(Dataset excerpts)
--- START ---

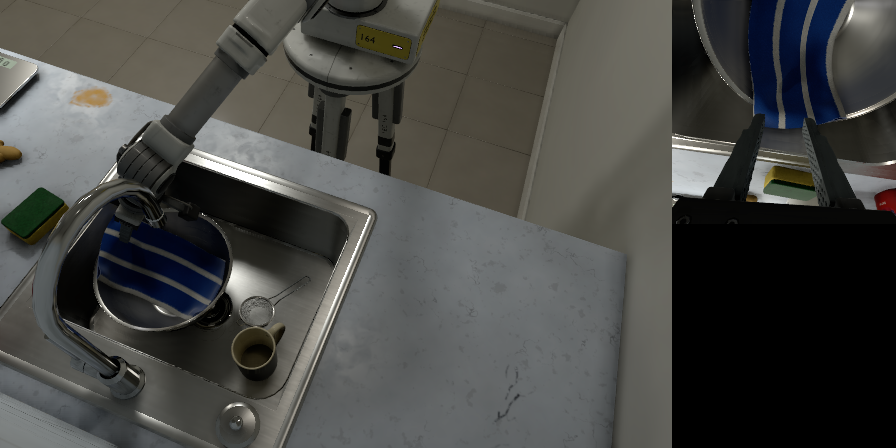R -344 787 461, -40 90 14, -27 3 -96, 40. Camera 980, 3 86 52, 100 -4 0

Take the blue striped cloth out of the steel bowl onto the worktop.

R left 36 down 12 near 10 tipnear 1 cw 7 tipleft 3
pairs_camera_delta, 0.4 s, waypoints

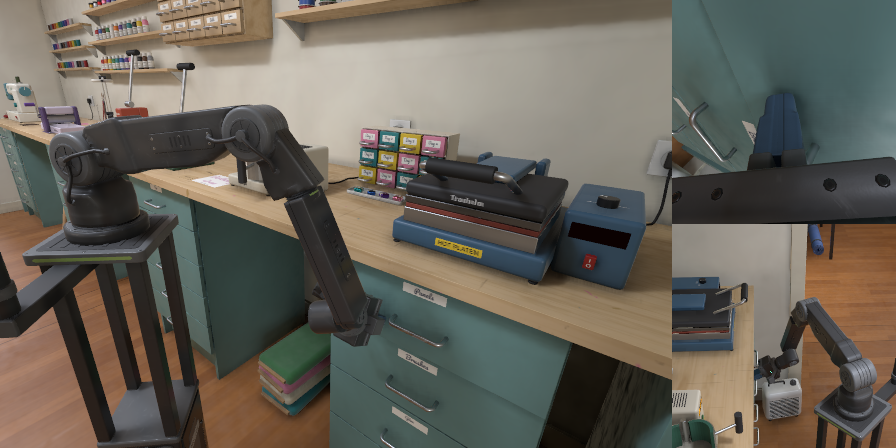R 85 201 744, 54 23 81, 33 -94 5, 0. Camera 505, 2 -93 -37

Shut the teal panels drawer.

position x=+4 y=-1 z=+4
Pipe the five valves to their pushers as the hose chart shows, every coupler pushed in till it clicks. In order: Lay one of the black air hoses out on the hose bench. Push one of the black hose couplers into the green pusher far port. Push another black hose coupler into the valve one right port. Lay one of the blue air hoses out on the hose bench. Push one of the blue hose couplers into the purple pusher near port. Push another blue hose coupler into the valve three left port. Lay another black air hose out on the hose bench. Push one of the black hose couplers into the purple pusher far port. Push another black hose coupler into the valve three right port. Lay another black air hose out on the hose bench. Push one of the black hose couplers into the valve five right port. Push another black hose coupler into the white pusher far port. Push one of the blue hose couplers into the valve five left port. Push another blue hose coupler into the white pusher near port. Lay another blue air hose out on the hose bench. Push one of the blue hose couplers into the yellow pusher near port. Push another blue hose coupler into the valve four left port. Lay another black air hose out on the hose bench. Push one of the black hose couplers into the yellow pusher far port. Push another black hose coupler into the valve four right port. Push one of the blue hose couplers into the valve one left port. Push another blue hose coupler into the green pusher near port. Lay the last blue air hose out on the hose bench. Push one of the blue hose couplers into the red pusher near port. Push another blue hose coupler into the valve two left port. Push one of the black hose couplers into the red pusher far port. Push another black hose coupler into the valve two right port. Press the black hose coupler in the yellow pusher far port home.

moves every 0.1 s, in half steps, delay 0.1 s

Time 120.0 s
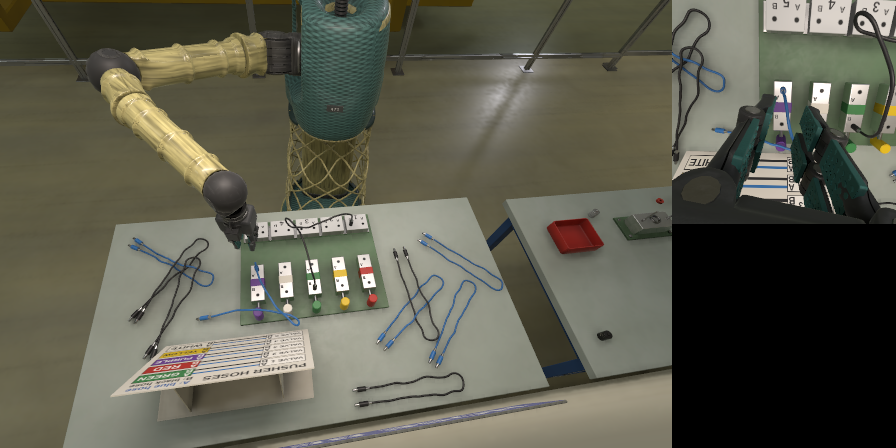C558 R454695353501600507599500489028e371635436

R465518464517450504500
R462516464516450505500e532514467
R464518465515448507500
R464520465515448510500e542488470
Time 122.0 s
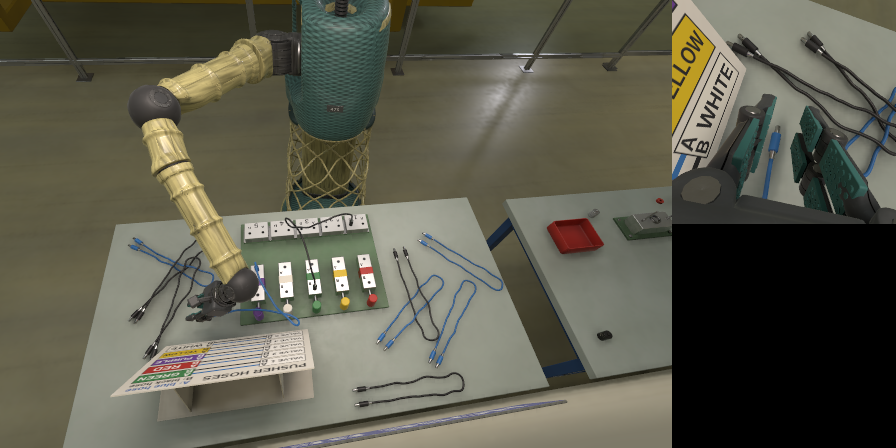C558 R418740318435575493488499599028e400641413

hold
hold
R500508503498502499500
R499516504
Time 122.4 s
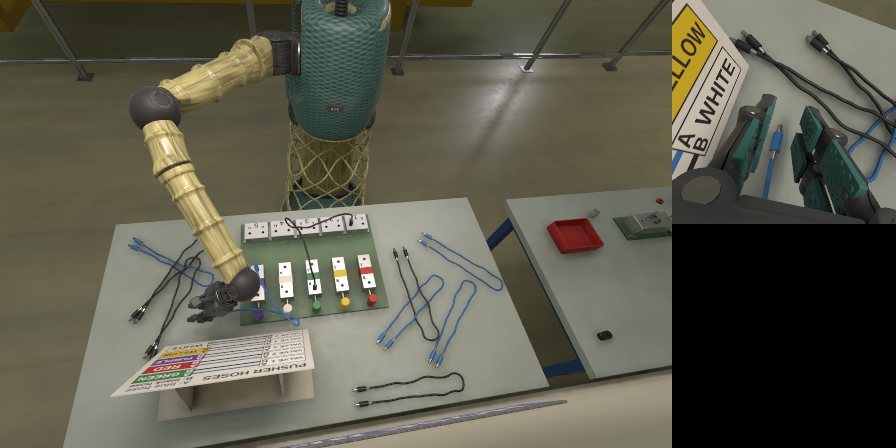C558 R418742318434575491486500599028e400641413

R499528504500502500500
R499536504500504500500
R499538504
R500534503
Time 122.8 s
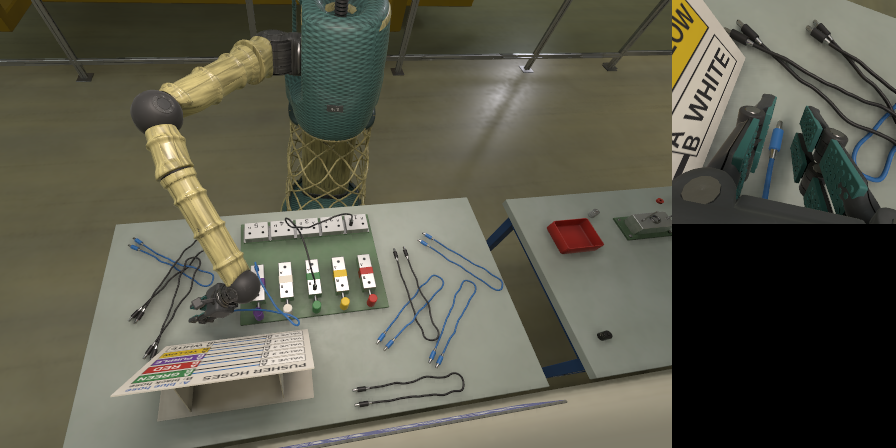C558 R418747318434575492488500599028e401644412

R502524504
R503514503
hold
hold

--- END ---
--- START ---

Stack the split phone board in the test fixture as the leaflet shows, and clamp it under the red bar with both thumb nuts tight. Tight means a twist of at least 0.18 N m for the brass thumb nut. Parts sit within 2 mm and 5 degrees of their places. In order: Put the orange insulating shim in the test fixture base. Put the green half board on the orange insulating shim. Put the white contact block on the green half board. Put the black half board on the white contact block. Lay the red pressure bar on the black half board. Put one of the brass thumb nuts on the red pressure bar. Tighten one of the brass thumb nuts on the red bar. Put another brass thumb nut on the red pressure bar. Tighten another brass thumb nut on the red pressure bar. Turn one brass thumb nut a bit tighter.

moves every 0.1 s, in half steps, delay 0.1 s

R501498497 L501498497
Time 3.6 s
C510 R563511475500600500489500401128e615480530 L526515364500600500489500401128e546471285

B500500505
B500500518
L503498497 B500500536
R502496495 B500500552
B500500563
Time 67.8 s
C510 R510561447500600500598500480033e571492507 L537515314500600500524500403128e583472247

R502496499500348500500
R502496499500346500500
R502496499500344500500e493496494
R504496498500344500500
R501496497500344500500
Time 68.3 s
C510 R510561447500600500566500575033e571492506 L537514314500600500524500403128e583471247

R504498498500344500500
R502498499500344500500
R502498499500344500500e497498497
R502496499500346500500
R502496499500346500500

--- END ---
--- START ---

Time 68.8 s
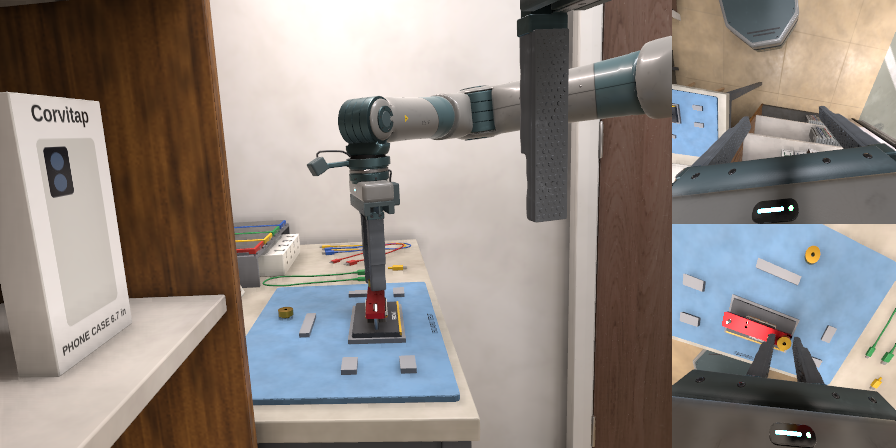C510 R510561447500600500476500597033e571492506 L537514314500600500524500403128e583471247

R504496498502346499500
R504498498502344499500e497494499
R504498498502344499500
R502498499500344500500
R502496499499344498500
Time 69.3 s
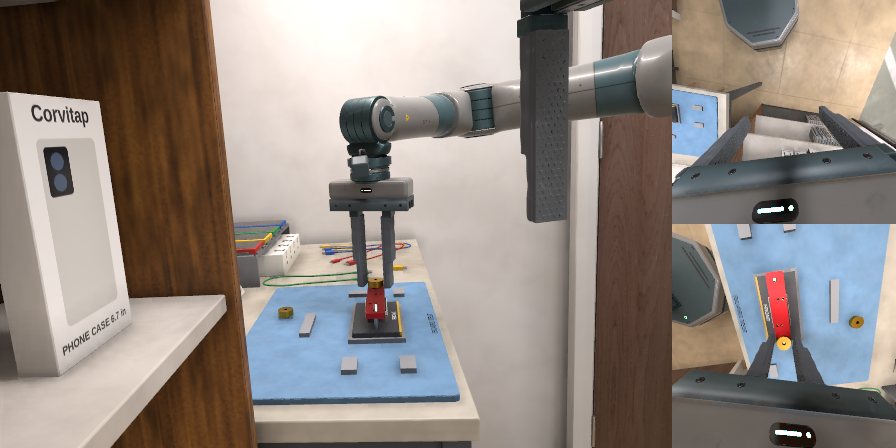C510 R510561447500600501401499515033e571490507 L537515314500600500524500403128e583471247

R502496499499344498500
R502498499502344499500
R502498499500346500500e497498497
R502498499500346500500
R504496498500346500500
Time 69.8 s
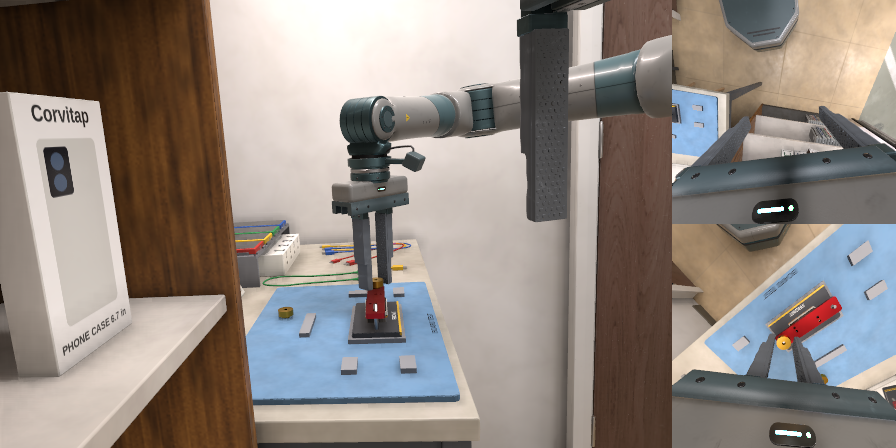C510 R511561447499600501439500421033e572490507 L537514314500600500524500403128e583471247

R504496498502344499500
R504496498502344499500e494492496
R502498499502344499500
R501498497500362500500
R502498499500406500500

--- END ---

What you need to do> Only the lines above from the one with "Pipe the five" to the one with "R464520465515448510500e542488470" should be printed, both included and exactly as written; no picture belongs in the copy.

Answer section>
Pipe the five valves to their pushers as the hose chart shows, every coupler pushed in till it clicks. In order: Lay one of the black air hoses out on the hose bench. Push one of the black hose couplers into the green pusher far port. Push another black hose coupler into the valve one right port. Lay one of the blue air hoses out on the hose bench. Push one of the blue hose couplers into the purple pusher near port. Push another blue hose coupler into the valve three left port. Lay another black air hose out on the hose bench. Push one of the black hose couplers into the purple pusher far port. Push another black hose coupler into the valve three right port. Lay another black air hose out on the hose bench. Push one of the black hose couplers into the valve five right port. Push another black hose coupler into the white pusher far port. Push one of the blue hose couplers into the valve five left port. Push another blue hose coupler into the white pusher near port. Lay another blue air hose out on the hose bench. Push one of the blue hose couplers into the yellow pusher near port. Push another blue hose coupler into the valve four left port. Lay another black air hose out on the hose bench. Push one of the black hose couplers into the yellow pusher far port. Push another black hose coupler into the valve four right port. Push one of the blue hose couplers into the valve one left port. Push another blue hose coupler into the green pusher near port. Lay the last blue air hose out on the hose bench. Push one of the blue hose couplers into the red pusher near port. Push another blue hose coupler into the valve two left port. Push one of the black hose couplers into the red pusher far port. Push another black hose coupler into the valve two right port. Press the black hose coupler in the yellow pusher far port home.

moves every 0.1 s, in half steps, delay 0.1 s

Time 120.0 s
C558 R454695353501600507599500489028e371635436

R465518464517450504500
R462516464516450505500e532514467
R464518465515448507500
R464520465515448510500e542488470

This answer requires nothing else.